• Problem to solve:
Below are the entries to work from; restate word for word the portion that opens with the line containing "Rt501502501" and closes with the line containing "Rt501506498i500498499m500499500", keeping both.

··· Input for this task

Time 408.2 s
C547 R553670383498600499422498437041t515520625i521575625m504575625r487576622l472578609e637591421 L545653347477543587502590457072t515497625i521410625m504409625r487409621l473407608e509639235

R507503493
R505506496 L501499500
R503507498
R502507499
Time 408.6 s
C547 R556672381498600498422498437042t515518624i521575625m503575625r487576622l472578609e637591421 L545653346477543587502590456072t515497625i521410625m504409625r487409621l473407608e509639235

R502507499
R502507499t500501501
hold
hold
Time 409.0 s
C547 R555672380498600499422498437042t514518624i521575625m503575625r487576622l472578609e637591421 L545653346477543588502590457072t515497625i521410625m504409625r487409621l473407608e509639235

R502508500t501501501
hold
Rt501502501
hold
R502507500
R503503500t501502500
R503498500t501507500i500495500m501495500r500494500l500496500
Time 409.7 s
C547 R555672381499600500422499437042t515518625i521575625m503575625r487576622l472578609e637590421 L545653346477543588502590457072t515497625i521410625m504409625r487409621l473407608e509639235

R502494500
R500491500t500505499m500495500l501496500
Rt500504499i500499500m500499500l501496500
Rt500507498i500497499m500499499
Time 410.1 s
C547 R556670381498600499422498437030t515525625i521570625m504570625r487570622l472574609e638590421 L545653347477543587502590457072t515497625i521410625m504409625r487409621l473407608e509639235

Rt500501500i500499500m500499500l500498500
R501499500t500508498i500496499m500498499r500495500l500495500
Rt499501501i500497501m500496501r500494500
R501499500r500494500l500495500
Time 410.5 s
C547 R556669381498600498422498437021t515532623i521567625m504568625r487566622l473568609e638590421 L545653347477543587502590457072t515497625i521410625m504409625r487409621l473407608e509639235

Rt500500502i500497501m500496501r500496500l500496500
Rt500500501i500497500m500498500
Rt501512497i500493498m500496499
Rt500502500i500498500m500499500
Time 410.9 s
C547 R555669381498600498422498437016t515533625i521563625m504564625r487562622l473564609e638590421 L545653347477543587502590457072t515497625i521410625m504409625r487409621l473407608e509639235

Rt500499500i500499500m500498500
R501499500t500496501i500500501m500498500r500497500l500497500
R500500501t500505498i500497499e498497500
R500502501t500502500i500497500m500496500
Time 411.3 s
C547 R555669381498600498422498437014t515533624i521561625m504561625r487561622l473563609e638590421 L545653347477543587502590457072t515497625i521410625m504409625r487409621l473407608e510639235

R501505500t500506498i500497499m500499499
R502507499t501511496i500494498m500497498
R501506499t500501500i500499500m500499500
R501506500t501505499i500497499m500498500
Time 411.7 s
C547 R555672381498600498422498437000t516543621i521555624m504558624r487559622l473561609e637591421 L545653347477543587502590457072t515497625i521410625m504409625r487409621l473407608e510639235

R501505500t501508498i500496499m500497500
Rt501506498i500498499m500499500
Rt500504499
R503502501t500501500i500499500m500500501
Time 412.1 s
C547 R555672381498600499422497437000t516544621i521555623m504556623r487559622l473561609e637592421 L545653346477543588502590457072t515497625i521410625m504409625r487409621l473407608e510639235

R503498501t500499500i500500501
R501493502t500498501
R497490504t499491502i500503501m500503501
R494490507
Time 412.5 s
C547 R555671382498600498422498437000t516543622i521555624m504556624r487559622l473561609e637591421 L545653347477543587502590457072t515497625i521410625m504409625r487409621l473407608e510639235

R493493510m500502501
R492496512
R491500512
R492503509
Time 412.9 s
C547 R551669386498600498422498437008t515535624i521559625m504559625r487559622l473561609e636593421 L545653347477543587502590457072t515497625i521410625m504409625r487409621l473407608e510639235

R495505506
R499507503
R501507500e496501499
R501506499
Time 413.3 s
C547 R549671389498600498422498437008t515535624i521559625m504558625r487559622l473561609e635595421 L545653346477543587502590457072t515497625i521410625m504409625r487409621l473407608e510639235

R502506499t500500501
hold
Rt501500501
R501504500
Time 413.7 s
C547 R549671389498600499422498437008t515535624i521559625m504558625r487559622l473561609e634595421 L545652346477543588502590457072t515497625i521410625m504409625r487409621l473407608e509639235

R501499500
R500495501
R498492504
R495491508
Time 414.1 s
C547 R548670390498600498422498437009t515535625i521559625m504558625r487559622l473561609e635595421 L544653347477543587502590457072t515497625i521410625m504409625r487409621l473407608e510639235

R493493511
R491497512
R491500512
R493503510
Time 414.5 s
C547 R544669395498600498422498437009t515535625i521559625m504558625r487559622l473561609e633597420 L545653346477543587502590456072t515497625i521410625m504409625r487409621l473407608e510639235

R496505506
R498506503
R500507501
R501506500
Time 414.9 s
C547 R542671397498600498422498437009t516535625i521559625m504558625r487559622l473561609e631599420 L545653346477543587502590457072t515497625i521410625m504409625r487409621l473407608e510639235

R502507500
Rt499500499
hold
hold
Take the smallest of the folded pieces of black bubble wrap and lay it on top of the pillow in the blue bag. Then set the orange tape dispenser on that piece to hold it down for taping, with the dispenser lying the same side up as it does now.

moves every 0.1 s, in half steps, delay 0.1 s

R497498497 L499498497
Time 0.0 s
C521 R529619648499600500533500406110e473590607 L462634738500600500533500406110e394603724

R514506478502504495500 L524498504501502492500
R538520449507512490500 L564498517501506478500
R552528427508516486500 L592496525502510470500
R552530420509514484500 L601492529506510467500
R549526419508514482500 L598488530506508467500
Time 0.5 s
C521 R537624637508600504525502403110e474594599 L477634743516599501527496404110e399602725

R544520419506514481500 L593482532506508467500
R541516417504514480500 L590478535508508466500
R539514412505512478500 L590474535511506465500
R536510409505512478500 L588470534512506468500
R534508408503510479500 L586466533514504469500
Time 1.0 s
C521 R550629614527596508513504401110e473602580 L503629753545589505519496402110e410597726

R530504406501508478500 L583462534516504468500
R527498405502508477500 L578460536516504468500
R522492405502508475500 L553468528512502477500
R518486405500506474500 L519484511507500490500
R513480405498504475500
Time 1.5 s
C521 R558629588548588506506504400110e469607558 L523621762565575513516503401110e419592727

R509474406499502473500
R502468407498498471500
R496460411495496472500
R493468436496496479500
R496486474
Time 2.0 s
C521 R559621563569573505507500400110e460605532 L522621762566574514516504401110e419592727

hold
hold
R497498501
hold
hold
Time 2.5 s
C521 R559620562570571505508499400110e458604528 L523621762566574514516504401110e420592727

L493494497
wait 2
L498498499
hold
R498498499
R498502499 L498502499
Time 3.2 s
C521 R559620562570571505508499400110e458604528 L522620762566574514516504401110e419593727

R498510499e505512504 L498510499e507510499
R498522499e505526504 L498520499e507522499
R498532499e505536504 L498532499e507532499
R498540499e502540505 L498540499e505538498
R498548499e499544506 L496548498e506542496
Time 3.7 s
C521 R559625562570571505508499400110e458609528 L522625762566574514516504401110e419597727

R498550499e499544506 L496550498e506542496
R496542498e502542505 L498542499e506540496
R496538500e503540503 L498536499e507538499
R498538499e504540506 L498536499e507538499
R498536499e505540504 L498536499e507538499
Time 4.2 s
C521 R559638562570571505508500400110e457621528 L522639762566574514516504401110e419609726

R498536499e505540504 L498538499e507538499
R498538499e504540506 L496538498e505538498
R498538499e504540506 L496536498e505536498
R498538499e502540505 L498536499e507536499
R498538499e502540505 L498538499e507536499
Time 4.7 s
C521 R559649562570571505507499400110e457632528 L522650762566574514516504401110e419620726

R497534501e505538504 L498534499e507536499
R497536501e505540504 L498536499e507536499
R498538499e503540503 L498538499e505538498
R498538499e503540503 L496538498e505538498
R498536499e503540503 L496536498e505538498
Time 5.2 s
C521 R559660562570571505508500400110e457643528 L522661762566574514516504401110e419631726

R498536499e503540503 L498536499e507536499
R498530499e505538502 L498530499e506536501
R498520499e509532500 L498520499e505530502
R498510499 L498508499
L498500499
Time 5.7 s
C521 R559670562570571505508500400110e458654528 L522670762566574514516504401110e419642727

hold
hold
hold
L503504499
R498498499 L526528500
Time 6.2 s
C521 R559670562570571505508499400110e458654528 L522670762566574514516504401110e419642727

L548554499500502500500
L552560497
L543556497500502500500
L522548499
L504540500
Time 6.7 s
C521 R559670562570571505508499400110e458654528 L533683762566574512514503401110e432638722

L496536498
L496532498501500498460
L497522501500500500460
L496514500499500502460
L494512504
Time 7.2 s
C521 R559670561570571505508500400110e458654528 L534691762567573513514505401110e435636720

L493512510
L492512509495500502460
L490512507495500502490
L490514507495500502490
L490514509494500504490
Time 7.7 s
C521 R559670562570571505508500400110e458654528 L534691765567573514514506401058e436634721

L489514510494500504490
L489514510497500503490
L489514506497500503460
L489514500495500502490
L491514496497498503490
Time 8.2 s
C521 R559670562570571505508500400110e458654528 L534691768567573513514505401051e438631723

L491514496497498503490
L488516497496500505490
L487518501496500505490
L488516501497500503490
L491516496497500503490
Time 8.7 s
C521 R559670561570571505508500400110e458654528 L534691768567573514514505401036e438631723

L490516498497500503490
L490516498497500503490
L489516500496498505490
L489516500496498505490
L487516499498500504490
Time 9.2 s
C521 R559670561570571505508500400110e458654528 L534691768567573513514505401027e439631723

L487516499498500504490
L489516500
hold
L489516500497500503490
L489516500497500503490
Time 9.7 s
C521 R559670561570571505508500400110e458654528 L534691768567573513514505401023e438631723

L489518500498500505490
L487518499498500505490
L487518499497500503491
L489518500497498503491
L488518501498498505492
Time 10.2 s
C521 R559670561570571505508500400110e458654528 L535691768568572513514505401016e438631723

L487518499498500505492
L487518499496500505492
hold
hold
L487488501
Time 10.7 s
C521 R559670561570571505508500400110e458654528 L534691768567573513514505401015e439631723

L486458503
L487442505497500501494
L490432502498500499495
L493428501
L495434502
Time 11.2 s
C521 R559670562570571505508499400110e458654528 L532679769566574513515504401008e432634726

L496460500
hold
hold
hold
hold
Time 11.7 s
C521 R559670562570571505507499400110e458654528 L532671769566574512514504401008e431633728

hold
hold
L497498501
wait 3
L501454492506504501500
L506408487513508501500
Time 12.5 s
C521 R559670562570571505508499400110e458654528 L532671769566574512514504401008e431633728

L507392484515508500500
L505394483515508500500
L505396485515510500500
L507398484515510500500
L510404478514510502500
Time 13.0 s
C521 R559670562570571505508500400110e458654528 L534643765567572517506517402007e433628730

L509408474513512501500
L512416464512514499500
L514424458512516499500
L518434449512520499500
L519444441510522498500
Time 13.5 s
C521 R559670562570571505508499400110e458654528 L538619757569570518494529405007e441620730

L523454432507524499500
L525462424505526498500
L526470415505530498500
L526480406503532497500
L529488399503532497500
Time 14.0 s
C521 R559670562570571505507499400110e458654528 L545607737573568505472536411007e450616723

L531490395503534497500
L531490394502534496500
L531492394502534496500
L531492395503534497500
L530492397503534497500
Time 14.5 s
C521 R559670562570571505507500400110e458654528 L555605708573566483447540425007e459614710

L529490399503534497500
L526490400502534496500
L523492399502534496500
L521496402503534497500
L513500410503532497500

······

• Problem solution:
Rt501502501
hold
R502507500
R503503500t501502500
R503498500t501507500i500495500m501495500r500494500l500496500
Time 409.7 s
C547 R555672381499600500422499437042t515518625i521575625m503575625r487576622l472578609e637590421 L545653346477543588502590457072t515497625i521410625m504409625r487409621l473407608e509639235

R502494500
R500491500t500505499m500495500l501496500
Rt500504499i500499500m500499500l501496500
Rt500507498i500497499m500499499
Time 410.1 s
C547 R556670381498600499422498437030t515525625i521570625m504570625r487570622l472574609e638590421 L545653347477543587502590457072t515497625i521410625m504409625r487409621l473407608e509639235

Rt500501500i500499500m500499500l500498500
R501499500t500508498i500496499m500498499r500495500l500495500
Rt499501501i500497501m500496501r500494500
R501499500r500494500l500495500
Time 410.5 s
C547 R556669381498600498422498437021t515532623i521567625m504568625r487566622l473568609e638590421 L545653347477543587502590457072t515497625i521410625m504409625r487409621l473407608e509639235

Rt500500502i500497501m500496501r500496500l500496500
Rt500500501i500497500m500498500
Rt501512497i500493498m500496499
Rt500502500i500498500m500499500
Time 410.9 s
C547 R555669381498600498422498437016t515533625i521563625m504564625r487562622l473564609e638590421 L545653347477543587502590457072t515497625i521410625m504409625r487409621l473407608e509639235

Rt500499500i500499500m500498500
R501499500t500496501i500500501m500498500r500497500l500497500
R500500501t500505498i500497499e498497500
R500502501t500502500i500497500m500496500
Time 411.3 s
C547 R555669381498600498422498437014t515533624i521561625m504561625r487561622l473563609e638590421 L545653347477543587502590457072t515497625i521410625m504409625r487409621l473407608e510639235

R501505500t500506498i500497499m500499499
R502507499t501511496i500494498m500497498
R501506499t500501500i500499500m500499500
R501506500t501505499i500497499m500498500
Time 411.7 s
C547 R555672381498600498422498437000t516543621i521555624m504558624r487559622l473561609e637591421 L545653347477543587502590457072t515497625i521410625m504409625r487409621l473407608e510639235

R501505500t501508498i500496499m500497500
Rt501506498i500498499m500499500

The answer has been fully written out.